Animal protein sources, I’m happy to say, I’ve already made headway on getting locally such as eggs and meat from my chickens, and lamb, beef, buffalo, trout and rabbit from people in the area who raise those animals. Viola! Combining this momentum with the new changes I’m making, all of a sudden I’ve replaced the bulk of foods I was purchasing from the grocery store with ones that I can trade for or buy from friends and locals. Yippie Skippie!
The thing that is astonishingly cool about this new direction my life has taken is that it kills many birds with one stone. I have more room in my tiny house, I am already regaining my health which will help me weather collapse better and make me more resilient, I’m strengthening my relationships with local food providers, I’m decreasing the amount of money I spend on food while circulating that money locally, and I’m putting more of my everyday food preparation and consumption into my hands which decreases my anxiety about where my next meal is coming from. All this is forcing me to cook and think ahead instead of opening a can of soup, slapping some tuna on a sandwich and calling it good. All are changes that I’ve been struggling to make.

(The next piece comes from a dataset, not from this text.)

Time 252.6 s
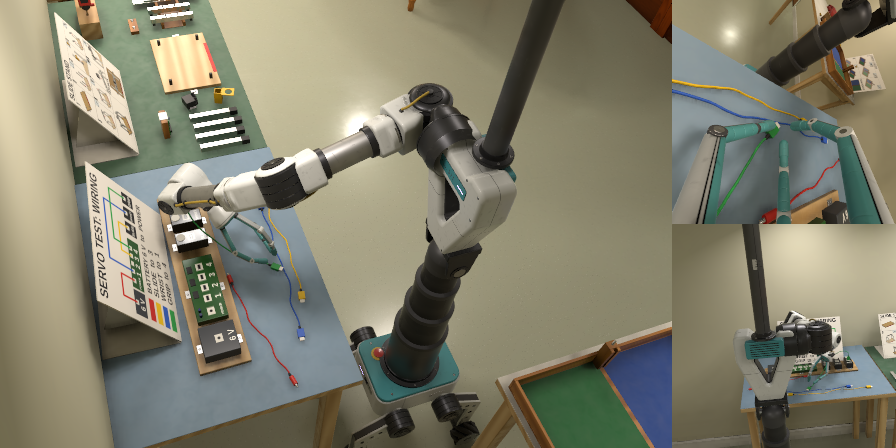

I guess I’m just like the rest of the human species: I don’t make big, uncomfortable changes unless my back is against the wall. All of this is possible by letting go of something old (much of my food stash, fear of deprivation, worry about collapse and an entrenched resistance to cooking) and reaching out for something new (health and real sustainable food sources and feeling more secure about the future). Having really useful and healing things to trade and offer, like kefir grains, fermented foods and grains that can be produced locally, feels really proactive and positive.